Die Menschen blieben zwar stehen, aber hielten ihre Stöcke und Fäuste angriffsbereit. „Und das sollen wir Euch glauben?", spie ein Mann und spuckte abfällig vor die Hufe der Pferde.

„Ja!", erwiderte Oscar mit lauter und klarer Stimme. „Die Soldaten, die neben mir stehen, sind genauso bürgerlich wie ihr und schon alleine aus diesem Grund wird keiner von ihnen auf euch das Gewehr richten!"

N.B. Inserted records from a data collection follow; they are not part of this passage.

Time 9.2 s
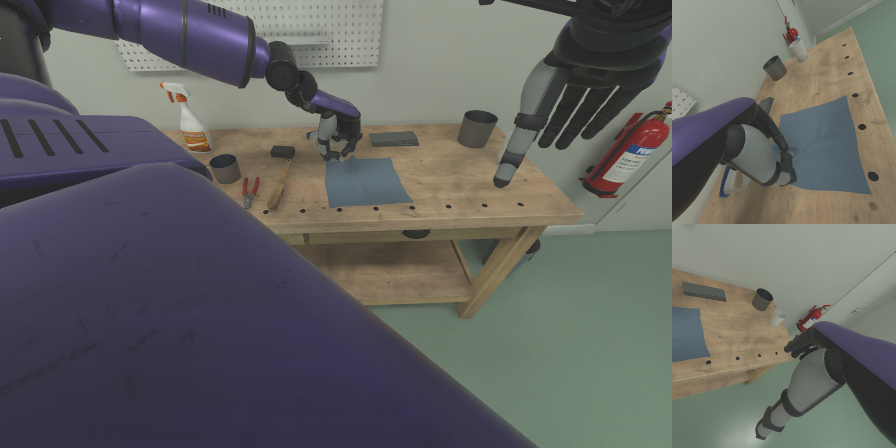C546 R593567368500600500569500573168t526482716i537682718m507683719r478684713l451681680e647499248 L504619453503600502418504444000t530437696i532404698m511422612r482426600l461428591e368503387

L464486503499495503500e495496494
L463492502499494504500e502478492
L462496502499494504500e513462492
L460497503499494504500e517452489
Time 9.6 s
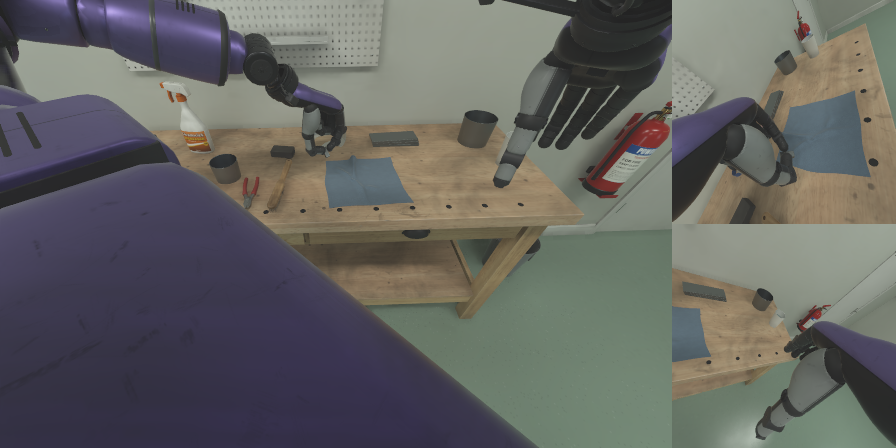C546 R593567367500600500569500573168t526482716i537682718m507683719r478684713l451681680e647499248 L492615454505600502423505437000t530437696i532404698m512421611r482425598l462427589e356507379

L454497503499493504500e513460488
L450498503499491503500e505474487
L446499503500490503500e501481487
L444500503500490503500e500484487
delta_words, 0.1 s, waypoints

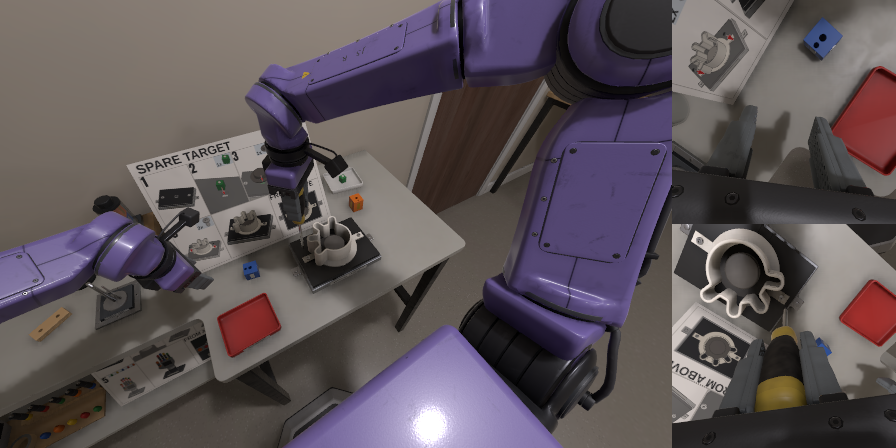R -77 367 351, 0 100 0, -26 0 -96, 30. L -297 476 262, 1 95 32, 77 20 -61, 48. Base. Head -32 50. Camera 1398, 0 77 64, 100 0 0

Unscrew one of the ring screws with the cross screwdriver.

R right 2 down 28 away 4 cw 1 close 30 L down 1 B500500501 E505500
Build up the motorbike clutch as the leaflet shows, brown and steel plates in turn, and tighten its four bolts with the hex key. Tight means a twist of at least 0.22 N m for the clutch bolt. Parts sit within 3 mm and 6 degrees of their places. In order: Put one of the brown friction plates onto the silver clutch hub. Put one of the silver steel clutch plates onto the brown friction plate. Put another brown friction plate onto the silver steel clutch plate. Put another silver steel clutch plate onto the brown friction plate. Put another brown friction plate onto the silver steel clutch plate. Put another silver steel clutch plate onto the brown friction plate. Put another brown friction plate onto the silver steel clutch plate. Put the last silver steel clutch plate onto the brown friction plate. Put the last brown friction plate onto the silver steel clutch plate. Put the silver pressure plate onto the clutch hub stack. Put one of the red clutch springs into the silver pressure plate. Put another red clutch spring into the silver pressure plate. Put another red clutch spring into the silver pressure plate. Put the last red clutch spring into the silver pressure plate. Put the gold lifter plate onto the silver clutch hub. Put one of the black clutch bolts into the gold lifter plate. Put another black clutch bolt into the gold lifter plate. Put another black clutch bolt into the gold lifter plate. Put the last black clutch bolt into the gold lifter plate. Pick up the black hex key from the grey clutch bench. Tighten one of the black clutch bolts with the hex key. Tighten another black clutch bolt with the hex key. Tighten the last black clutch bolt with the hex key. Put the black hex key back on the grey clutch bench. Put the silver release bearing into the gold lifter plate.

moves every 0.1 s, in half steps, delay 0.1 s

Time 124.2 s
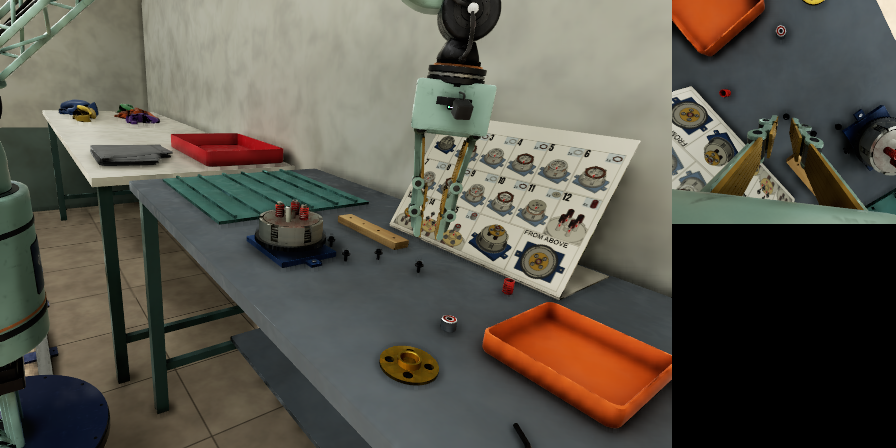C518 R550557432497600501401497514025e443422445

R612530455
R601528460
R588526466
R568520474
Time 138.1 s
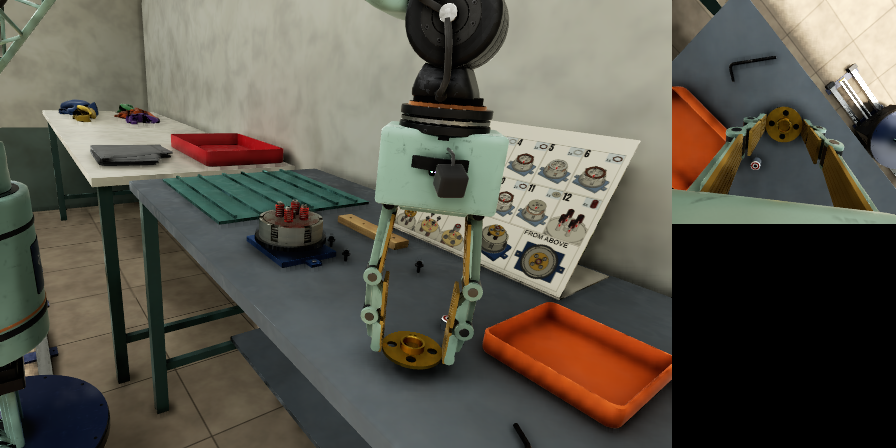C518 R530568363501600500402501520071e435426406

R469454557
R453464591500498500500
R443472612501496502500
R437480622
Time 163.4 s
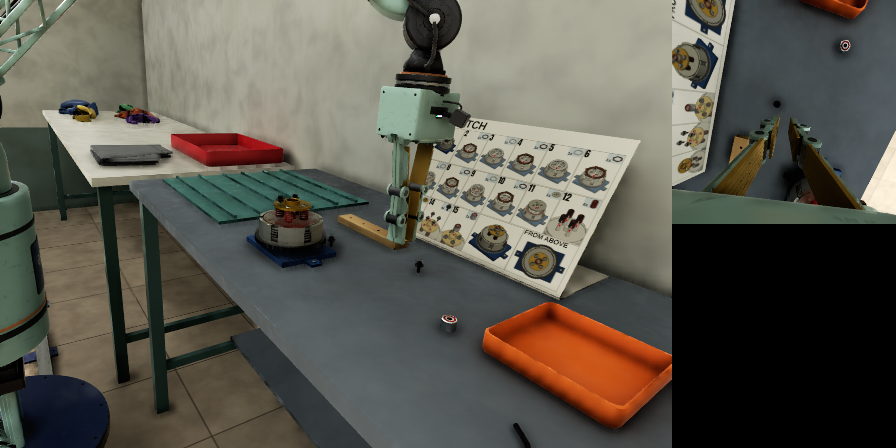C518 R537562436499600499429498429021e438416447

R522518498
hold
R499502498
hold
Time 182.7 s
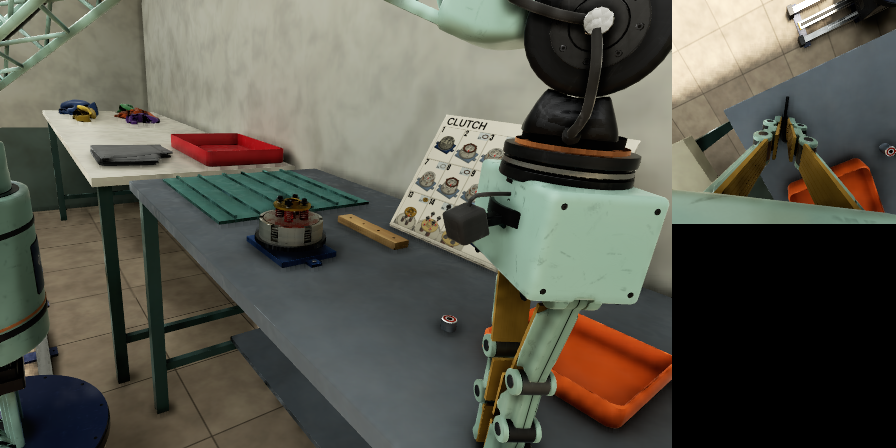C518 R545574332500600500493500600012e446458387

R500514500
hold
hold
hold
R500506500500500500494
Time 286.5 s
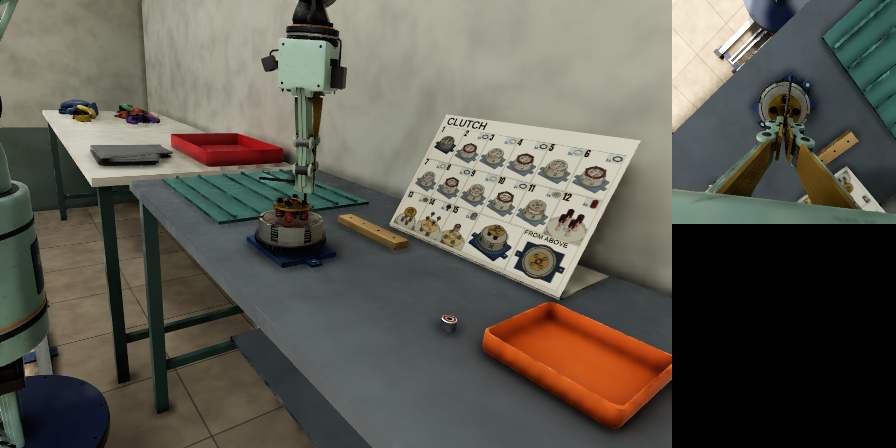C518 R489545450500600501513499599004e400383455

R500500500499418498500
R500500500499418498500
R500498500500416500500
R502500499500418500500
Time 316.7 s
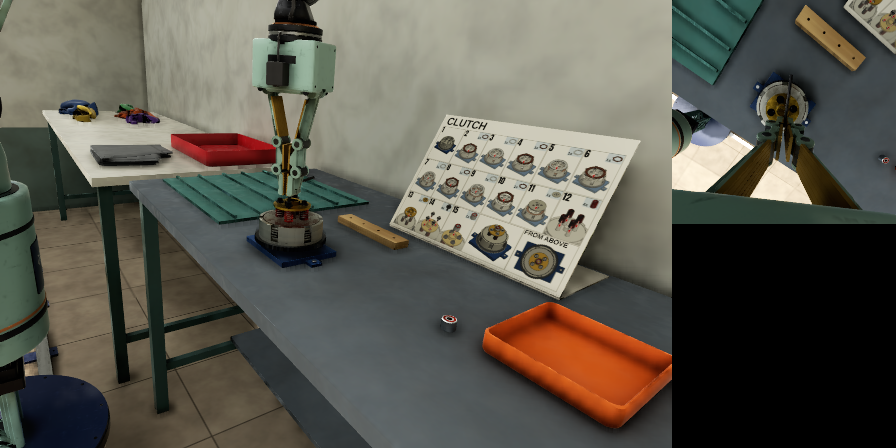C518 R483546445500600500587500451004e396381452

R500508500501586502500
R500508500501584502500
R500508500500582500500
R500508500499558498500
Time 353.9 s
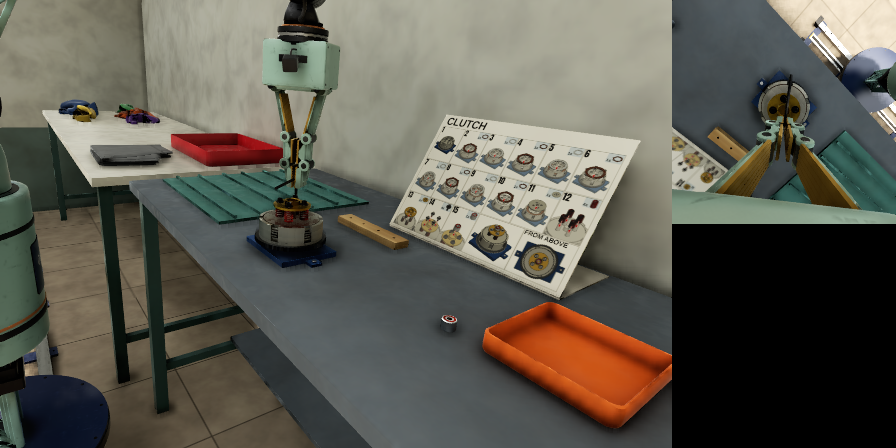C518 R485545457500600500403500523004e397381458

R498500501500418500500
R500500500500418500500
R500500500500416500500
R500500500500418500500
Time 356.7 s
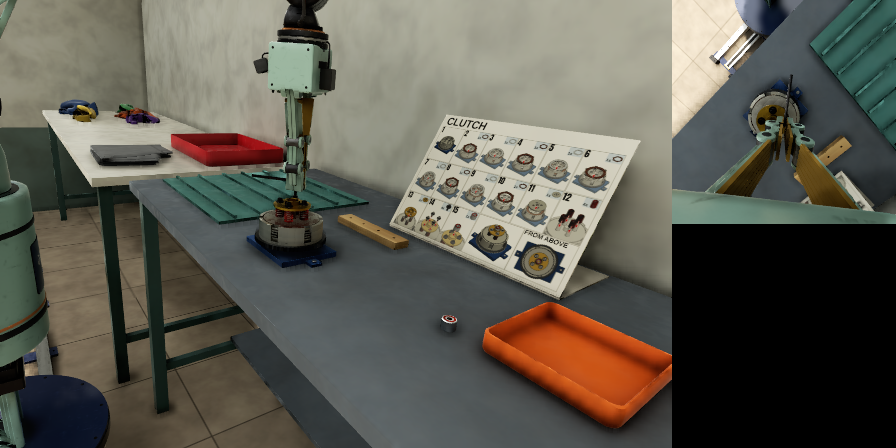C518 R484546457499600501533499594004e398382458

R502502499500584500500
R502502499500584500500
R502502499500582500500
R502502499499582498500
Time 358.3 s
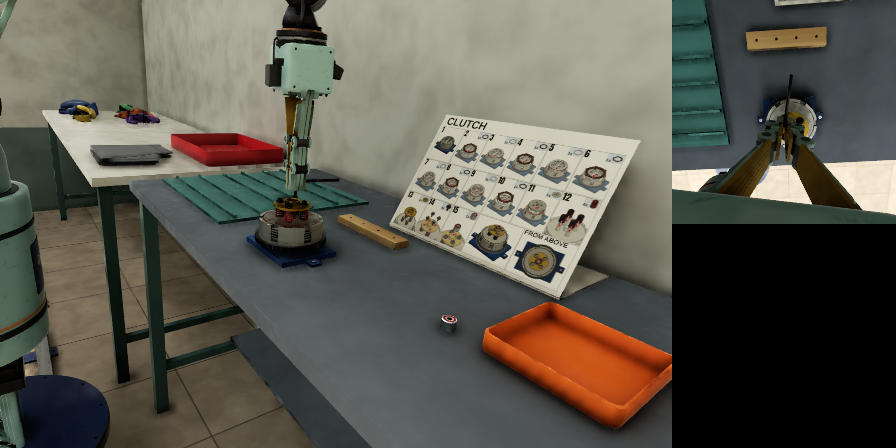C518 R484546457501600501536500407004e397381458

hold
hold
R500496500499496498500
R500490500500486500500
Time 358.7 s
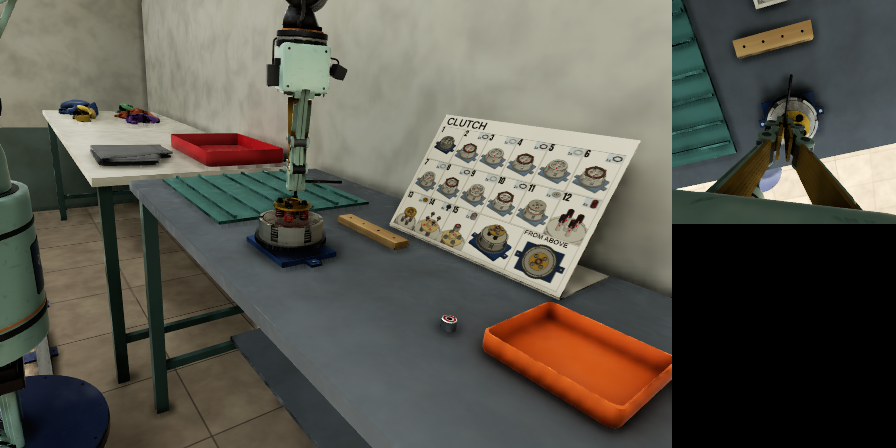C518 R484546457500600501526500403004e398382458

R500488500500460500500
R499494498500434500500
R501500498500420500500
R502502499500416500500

Graf von Fersen dachte, er hatte sich verhört. Oscar musste nicht mehr bei Sinnen sein! Denn das, was sie sagte, glich einem Verrat gegenüber dem Königshaus und dem Adel! „Wisst Ihr überhaupt, was Ihr da sagt, Oscar?", empörte sich von Fersen und schnauzte sogleich ihre Männer an. „Zieht sofort eure Gewehre und vertreibt den Pöbel!"

„Das werden wir nicht tun!", verlautete Alain rau und versuchte sein tänzelndes Pferd unter sich zu beruhigen. „Nur unser Oberst kann hier Befehle erteilen!"

„Das ist eine Befehlsverweigerung!" Graf von Fersen schaute Oscar entsetzt an. „Ihr scheint zu vergessen, dass Ihr dem König und der Königin verpflichtet seid!"

Oscar wollte etwas dazu erwidern, als hinter Graf von Fersen die Menschen sich aufteilten und eine Gasse für einen Reiter bildeten. „Und Ihr scheint zu vergessen, dass Eure Heimat in Schweden liegt, Graf von Fersen!", sprach der Reiter mit heller Stimme, umrundete das Pferd des Grafen und stellte sich zwischen ihm, seinen Eltern und seinen Kameraden. „Ihr hasst das französische Volk und metzelt es nieder, ohne den Grund für den Aufstand zu kennen! Und Ihr macht nicht einmal vor den Kindern Halt! Geht nach Versailles zurück, noch bevor die Situation wegen Euch eskaliert!"

„Graf von Fersen? Ist das nicht der Liebhaber der Königin?", murmelte ein Mann zu seinem Nachbar und rief sogleich provokativ zu seinen Mitbürgern: „Tötet ihn! Wegen ihm und seiner verschwenderischen Österreicherin müssen wir vor Hunger und Krankheiten sterben!" Er selbst machte den ersten Schritt mit gehobener Faust auf den Grafen zu und die Menschen folgten ihm mit lauten und hasserfüllten Zustimmungen.

Graf von Fersen, fassungslos darüber, dass Oscar nichts unternahm, sah nur eine Möglichkeit zu entkommen. Er stieß seinem Pferd heftig in die Seiten und ritt zwischen den Soldaten von Oscar hindurch. Der wütende Mob vergaß augenblicklich die Soldaten und folgte dem schwedischen Grafen. In wenigen Sekunden befand sich Oscar alleine mit ihren Männern und dem berittenen, blondköpfigen Reiter. „Augustin? Was machst du hier?", fragte sie ihn beunruhigt. „Wo ist François? Was ist passiert?" Bitte, sag nicht, dass mein Sohn schon wieder verletzt wurde, flehte sie in Gedanken und spannte ihre Muskeln an.

Augustin sah sie nicht an. Er richtete sein Augenmerk auf Alain. „François ist bei Diane. Sie wollte sich erhängen, weil ihr Verlobter sie hintergangen und verlassen hat. François und ich waren in der Nähe und haben sie in der letzten Minute retten können."

Alain hörte ihm nicht weiter zu und galoppierte geschwind nach Hause. Diane! Seine kleine Schwester! Was hatte sie sich nur dabei gedacht? Er musste bei ihr sein und mit seinen eigenen Augen sehen, wie es ihr wirklich ging! Oscar hielt ihn nicht auf und starrte nur verdattert Augustin an. Es beruhigte sie etwas, dass es ihrem François gut ging und das mit Diane tat ihr sehr leid, aber Augustin schien noch nicht alles gesagt zu haben. „Sprich weiter!", ordnete sie den Knaben an.

Augustin holte tief Luft und erzählte, wie es dazu gekommen war und warum Diane den Freitod wählen wollte. Auch den Vorfall zwischen Girodel und Graf von Fersen verschwieg er nicht. Oscar überlegte nicht lange und forderte ihn auf, den Ort des Gemetzels zu zeigen und Augustin tat es.